The reason it makes sense to discuss this aspect of his life is the article isn’t in some neutral news outlet, it is in the mouthpiece of the population-controlling degrowth philosophy that Lord advocated. He sincerely believed that building housing in Berkeley encourages population growth and that not building it could control the population. In this way he was a kind of useful idiot for the real estate investors who control the city.


>>He seems knowledgeable, kind, humane, subtle, intelligent and has very interesting things to say.

>In this way he was a kind of useful idiot for the real estate investors who control the city.
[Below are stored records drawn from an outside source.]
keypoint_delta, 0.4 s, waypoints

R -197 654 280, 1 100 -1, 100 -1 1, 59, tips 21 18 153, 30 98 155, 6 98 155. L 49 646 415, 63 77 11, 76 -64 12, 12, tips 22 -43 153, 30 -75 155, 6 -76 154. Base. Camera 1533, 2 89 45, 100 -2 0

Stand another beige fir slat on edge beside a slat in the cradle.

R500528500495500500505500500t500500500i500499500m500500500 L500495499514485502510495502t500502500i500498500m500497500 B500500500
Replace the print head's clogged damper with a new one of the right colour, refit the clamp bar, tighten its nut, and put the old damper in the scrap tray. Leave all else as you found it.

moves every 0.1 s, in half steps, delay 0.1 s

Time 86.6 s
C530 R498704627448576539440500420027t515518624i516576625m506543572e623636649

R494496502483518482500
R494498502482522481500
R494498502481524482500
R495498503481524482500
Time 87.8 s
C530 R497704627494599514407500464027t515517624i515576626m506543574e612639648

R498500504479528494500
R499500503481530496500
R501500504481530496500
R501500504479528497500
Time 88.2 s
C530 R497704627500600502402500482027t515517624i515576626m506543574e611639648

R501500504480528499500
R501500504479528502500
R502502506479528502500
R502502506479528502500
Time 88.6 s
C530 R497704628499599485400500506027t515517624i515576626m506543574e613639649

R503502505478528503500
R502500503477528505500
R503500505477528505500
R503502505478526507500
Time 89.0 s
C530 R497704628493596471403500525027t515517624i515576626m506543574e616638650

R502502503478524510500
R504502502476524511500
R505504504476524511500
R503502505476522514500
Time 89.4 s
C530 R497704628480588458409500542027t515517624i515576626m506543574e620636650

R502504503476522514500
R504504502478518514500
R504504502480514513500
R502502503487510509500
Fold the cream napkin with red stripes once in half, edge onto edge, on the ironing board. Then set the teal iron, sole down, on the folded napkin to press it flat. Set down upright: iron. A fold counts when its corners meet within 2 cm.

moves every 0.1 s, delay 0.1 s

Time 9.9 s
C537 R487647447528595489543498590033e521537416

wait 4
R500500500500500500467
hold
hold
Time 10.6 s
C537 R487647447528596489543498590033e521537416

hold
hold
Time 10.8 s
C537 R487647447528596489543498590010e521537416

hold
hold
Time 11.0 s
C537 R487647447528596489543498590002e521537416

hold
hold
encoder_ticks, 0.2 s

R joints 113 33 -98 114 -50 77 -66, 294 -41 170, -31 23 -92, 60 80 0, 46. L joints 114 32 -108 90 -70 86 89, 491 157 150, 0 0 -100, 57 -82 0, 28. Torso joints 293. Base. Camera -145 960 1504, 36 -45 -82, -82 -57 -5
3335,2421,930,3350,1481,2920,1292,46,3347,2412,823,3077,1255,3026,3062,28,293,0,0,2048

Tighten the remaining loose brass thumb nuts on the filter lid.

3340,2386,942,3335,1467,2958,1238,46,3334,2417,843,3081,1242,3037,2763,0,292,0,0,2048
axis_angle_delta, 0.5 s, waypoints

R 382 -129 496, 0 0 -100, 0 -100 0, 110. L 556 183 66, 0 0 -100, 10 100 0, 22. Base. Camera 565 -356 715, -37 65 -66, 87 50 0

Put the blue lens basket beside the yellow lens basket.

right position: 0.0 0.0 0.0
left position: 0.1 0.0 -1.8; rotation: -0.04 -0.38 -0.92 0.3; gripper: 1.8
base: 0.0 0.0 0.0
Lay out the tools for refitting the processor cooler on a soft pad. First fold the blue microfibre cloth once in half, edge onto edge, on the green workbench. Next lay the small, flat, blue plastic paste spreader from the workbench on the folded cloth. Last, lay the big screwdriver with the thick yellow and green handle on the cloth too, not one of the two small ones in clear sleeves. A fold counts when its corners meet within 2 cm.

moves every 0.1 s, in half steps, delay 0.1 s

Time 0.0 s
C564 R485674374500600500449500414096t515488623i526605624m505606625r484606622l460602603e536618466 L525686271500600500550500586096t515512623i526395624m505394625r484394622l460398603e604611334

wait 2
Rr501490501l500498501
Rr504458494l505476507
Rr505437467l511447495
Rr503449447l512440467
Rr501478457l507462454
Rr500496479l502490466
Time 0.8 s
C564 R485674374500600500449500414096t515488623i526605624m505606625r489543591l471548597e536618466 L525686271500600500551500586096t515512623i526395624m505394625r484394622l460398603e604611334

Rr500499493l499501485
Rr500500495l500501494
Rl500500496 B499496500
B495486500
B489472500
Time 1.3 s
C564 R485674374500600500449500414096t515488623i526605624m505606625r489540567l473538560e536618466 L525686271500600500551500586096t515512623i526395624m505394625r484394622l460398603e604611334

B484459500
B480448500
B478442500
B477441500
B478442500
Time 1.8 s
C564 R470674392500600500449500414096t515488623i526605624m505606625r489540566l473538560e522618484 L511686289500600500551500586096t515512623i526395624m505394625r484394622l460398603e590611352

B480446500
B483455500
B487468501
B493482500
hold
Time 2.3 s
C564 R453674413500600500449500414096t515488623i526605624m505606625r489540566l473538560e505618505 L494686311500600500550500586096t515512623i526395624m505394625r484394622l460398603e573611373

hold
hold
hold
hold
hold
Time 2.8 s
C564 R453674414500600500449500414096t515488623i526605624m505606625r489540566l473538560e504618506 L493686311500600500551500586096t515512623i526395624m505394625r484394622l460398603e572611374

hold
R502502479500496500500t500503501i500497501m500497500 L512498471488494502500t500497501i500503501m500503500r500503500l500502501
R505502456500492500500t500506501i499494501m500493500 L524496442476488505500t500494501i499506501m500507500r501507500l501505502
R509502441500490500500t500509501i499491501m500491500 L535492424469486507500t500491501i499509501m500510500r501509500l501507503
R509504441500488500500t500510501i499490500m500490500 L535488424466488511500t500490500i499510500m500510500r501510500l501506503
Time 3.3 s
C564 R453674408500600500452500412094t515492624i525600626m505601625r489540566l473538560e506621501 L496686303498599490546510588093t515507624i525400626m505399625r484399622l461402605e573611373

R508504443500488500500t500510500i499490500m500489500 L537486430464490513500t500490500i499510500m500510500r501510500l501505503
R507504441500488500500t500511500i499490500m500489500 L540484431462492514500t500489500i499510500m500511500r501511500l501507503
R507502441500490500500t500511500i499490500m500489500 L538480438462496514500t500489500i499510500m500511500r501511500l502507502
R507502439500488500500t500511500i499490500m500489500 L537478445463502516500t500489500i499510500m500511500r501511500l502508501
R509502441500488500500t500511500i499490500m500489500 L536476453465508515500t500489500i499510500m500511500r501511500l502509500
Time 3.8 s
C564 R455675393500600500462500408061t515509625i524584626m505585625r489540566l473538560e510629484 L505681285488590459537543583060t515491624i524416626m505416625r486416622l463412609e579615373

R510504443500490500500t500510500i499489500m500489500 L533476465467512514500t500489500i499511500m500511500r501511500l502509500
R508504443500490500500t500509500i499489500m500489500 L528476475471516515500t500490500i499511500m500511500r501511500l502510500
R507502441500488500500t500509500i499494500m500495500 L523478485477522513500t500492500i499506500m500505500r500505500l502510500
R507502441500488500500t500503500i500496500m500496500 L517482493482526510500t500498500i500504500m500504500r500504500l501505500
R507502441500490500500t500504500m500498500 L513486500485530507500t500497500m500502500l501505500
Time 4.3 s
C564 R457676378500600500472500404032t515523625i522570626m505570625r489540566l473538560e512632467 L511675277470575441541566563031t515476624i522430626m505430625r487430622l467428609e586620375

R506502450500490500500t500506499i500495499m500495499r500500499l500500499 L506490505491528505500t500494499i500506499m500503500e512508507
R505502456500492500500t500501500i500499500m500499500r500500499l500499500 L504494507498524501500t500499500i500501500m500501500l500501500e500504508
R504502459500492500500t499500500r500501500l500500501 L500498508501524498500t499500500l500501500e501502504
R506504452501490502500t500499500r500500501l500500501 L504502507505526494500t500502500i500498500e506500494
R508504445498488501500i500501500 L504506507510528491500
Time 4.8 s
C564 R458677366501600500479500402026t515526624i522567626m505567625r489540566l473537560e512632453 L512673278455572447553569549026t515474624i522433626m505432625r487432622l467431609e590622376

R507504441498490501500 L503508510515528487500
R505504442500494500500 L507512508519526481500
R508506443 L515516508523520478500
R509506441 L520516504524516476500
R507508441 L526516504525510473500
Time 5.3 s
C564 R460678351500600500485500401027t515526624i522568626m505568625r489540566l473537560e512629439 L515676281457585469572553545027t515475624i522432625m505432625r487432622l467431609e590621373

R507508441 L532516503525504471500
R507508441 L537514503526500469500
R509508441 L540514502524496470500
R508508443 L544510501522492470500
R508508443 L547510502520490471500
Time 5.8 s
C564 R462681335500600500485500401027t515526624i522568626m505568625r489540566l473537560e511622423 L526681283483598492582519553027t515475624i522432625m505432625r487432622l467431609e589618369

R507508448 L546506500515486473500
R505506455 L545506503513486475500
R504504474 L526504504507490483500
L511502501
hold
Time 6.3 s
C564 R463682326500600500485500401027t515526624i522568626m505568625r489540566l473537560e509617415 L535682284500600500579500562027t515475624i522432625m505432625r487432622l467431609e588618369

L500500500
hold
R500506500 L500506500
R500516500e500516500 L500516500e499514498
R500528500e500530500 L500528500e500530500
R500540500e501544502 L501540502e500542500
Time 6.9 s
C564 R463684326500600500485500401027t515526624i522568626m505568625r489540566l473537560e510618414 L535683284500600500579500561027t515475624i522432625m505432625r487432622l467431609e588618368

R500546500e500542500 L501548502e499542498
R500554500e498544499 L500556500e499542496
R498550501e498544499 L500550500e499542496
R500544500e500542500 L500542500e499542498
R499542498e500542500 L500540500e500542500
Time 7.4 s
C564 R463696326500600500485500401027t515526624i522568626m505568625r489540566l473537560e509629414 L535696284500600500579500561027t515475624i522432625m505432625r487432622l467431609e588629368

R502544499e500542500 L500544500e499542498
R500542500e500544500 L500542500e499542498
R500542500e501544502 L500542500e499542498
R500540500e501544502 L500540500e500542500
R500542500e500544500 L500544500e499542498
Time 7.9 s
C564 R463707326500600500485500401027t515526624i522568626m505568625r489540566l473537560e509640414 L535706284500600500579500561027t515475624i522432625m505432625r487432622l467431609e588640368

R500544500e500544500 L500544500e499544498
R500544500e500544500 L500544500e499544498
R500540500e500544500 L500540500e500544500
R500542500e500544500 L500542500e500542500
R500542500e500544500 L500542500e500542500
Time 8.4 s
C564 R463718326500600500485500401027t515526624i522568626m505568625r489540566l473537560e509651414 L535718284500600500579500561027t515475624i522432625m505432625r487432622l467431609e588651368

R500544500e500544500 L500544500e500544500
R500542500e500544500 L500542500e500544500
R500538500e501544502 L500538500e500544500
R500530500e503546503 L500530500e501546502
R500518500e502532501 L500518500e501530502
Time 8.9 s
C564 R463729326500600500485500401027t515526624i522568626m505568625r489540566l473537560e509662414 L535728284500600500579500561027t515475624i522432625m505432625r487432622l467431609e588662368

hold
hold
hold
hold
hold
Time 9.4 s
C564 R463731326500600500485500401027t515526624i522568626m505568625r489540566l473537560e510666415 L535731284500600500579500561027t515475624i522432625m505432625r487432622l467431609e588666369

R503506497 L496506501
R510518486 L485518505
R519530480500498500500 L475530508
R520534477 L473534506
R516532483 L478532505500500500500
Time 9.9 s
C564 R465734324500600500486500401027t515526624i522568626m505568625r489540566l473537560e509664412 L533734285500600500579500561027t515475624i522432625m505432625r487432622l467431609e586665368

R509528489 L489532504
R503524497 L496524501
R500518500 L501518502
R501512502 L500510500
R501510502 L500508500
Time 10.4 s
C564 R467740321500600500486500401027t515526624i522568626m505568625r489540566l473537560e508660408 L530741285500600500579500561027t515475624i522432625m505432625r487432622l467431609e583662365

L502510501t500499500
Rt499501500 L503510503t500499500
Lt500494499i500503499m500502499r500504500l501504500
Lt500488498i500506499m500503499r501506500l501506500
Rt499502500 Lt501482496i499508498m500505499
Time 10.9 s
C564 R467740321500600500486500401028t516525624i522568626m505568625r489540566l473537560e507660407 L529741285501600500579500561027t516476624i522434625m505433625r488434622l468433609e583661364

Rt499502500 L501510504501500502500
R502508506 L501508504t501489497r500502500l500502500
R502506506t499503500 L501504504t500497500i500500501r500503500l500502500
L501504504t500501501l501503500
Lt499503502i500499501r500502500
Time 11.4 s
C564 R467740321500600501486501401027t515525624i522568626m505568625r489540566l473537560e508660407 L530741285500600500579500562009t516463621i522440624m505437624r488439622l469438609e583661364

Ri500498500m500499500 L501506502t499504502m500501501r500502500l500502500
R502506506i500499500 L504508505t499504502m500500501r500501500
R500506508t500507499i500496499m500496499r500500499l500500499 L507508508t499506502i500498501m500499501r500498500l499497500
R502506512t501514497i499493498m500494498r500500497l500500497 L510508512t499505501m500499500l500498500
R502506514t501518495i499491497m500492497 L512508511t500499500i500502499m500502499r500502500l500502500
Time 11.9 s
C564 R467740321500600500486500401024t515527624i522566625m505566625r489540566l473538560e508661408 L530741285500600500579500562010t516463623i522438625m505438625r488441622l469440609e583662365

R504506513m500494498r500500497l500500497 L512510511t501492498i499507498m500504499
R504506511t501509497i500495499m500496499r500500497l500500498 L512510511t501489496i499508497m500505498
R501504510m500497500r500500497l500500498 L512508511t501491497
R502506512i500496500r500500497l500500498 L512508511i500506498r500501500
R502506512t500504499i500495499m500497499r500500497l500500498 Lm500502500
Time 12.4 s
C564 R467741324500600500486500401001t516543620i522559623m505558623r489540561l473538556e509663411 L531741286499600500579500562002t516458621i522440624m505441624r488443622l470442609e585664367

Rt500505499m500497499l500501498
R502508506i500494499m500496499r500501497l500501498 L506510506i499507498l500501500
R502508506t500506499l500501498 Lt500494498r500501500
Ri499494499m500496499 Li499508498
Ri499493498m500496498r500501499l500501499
This comment doesn't seem like it lives up to the quality of Tom's HN comments. I would object equally if you were described as a "useful idiot" to those who seek to benefit from property development or own land capable of being developed . Noting that I don't care if either or both of you are "wrong", as I don't care at all about Berkeley politics and planning.

If I did I would listen to Tom and his reasoning as I read his HN comments. That is with interest, more so that he has a very different point of view to mine. With that view well thought out and well expressed seemingly motivated by more than pure self-interest.

The same might well be true of yourself but that isn't obvious to me yet.


> Like wait a day or month even.

He did wait. Tom Lord died about a month ago.


By law these meetings have minutes recorded and made available to the public. If you really want to confirm the situation for yourself the messy details are likely missing from this record while the situation in general is reasonably well presented.


Some of the greatest hits are missing specifically because Lord was a repeat violator of the Brown Act, the "sunshine law" of California.


In this scenario I’m making up lies about a person who died last month.